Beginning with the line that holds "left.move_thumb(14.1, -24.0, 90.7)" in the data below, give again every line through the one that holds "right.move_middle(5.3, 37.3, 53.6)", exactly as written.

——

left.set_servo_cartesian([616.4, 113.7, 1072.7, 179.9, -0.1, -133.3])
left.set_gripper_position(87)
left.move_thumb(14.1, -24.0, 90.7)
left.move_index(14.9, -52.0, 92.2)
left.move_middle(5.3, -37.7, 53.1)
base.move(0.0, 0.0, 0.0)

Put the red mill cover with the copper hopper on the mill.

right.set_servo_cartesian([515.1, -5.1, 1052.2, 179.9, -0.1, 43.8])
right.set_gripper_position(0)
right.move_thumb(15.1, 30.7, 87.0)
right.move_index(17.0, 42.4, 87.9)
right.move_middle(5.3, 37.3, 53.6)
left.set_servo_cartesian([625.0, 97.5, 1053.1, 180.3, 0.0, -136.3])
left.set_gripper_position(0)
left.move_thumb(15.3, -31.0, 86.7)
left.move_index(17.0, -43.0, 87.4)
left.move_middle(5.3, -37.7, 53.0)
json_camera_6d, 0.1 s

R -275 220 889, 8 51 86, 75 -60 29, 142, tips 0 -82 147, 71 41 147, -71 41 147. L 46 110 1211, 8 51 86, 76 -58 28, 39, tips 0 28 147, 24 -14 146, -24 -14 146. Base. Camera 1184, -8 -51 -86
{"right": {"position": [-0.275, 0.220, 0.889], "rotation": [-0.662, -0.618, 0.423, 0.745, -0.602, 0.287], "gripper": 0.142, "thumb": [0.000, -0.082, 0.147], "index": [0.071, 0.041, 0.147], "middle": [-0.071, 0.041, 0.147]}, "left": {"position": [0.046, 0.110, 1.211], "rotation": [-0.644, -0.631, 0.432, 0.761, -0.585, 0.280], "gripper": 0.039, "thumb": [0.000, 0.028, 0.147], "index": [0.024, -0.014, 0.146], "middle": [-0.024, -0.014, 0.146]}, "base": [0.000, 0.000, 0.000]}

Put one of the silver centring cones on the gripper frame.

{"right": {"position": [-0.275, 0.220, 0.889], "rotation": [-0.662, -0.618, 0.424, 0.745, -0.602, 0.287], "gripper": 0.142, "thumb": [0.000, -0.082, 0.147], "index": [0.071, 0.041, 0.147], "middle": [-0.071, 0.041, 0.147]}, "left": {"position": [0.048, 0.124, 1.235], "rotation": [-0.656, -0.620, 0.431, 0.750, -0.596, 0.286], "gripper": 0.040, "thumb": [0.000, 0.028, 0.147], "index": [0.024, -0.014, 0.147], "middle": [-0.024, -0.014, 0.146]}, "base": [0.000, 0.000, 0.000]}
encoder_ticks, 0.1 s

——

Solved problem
left.move_thumb(14.1, -24.0, 90.7)
left.move_index(14.9, -52.0, 92.2)
left.move_middle(5.3, -37.7, 53.1)
base.move(0.0, 0.0, 0.0)

Put the red mill cover with the copper hopper on the mill.

right.set_servo_cartesian([515.1, -5.1, 1052.2, 179.9, -0.1, 43.8])
right.set_gripper_position(0)
right.move_thumb(15.1, 30.7, 87.0)
right.move_index(17.0, 42.4, 87.9)
right.move_middle(5.3, 37.3, 53.6)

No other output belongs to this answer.